In my essay, I document specific links between the pamphlet’s advocacy on behalf of disposable time and William Godwin’s exaltation of leisure in his An Enquiry Concerning Political Justice and its influence on morals and happiness and especially in his 1797 book, The Enquirer: reflections on education, manners and literature. In a later book, Thoughts on Man: his nature, productions and discoveries, Godwin confirmed and clarified his earlier ideas about leisure.  

While documenting the connections between Godwin’s writings about leisure and Dilke’s disposable time, an intriguing thought occurred to me. Godwin had been trained as a minister in a strict Calvinist sect and had retained his intellectual orientation as a “Rational Dissenter” long after leaving the church. His discourses on leisure and on occupations (“vocations”) can plausibly be regarded as a secular and modernizing reformulation of Calvin’s doctrine of the calling. I ran this conjecture by a leading Godwin scholar who found it entirely plausible and consistent with his own writing on Godwin’s secularization of religious motifs. “The Calvinist doctrine of the calling,” observed William Stafford in 1980, “can be discerned just below the surface of Political Justice.”

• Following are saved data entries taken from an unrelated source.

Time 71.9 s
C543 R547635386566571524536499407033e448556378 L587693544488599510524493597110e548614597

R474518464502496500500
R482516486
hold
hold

The continuity between Godwin, Dilke, and Marx raises startling questions about the elective affinities between Marx’s class struggle, Godwin’s perfectibility of private judgment, and ultimately Calvin’s doctrine of Grace. In terms of political activism, the Marx-Dilke-Godwin-Calvin connection suggests possibilities of immanent critique and direct challenge to the proverbial “work ethic” and its deviations: Carlyle’s “gospel of work,” Carnegie’s “gospel of wealth” and, finally, the blasphemous “prosperity gospel” of latter-day television evangelism. One of my long-running frustrations with ecological economics and the degrowth movement has been its default treatment of work-time reduction as primarily a work-sharing strategy. I have nothing against work-sharing, but my complaint is that it is about the fourth best reason for reducing working time. The top priority is emancipation from social domination through taking back disposable time. Second is the elimination of uncompensated overwork. Third is elimination of the bargaining disadvantage that long hours of work impose on labour. Instead of contesting growth economics on the tilted playing field of the quantity of GDP, attention to the redemptive doctrine of disposable time could help us, in the words of Artemy Magun, to “understand rationally the crucial elements of the religious world-view that have been ignored by modern science, but which nevertheless are highly relevant to orientation in the contemporary world.”